If Danny buys a coffee from Chris at 0.005 BTC they both need to use their private keys to update the balance sheet. However, if one person doesn’t sign for the transaction the funds will not be moved. After the transaction has been signed for Danny will have 0.995 BTC and Chris will receive the 0.005 BTC bringing his balance to a total of 1.005 BTC. They can continue transacting like this until one persons balance reaches 0 BTC. The payment channel can then be closed which will broadcast the final transaction to the Bitcoin blockchain. The only transaction fees incurred on the Bitcoin blockchain will be from opening and closing the payment channel.
This network can be used for transactions even if a direct payment channel doesn’t exist. For example, Jane is a friend of Danny who also buys coffee from Chris. If Jane wanted to make a payment to Danny she wouldn’t need to open up a new payment channel. Instead, the transaction could be sent through her channel to Chris and then sent from Chris to Danny. As more people use the Lightning Network, more of these connections are made. The Lightning Network will find the shortest route for your transaction to take so as to minimise the fees.
Problems of the Lightning Network
The Lightning Network isn’t perfect and faces issues of its own. The main problem with the network is a lack of decentralisation. As the network grows so does the centralisation of nodes. This is depicted in the figure below taken from a paper published in the New Journal of Physics.
The figure clearly shows the centralisation of these core nodes depicted in blue. This centralisation appears to be an unavoidable consequence of the way the Lightning Network is designed. The longer the route a transaction takes, the more fees the user will have to pay and therefore the network finds the shortest path. There is also an incentive for nodes to become as central as possible to maximise the transaction fees they can earn. These factors combined end up forming the star-like structures around central nodes. This centralisation makes the network more vulnerable as an attack on one of these centralised nodes can spell disaster for the surrounding network.

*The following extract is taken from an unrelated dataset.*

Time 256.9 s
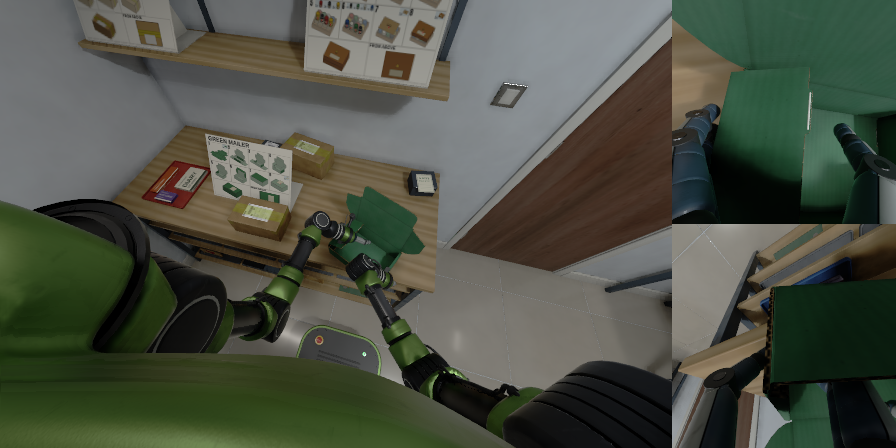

There is also an issue surrounding liquidity on the Lightning Network. The amount you have locked into your payment channel is the maximum you can transact with. So if you have 1 BTC in your channel you wont be able to send anything over that amount. In addition to this, a transaction is further limited by the maximum capacity of the route it takes to the recipient. If we use the example of Danny, Chris and Jane from earlier to better explain this. Danny and Chris have a direct payment channel. Jane and Chris also have a direct channel but Danny and Jane don’t have a direct channel. If Danny wants to send 5 BTC to Jane but his channel with Chris has a capacity of 1 BTC in it then it is not possible to send 5 BTC to Jane. This can have a limiting effect on the funds that can be sent through Lightning Network channels.
There are a few other issues that are a lot more technical and are covered well in an article on CoinDesk which I’ll link below.
The Lightning Network is a step in the right direction. I think off-chain scaling is the correct route to take when approaching the problem of scalability. However, there are many problems that need addressed before it can be adopted on a wider scale. The centralisation and security issues that arise from trying to scale the network better highlight blockchain trilemma. The blockchain trilemma is a concept that Vitalik Buterin, co-founder of Ethereum, coined. It proposes that blockchain developers are forced to sacrifice one aspect of the triangle for the sake of the other two.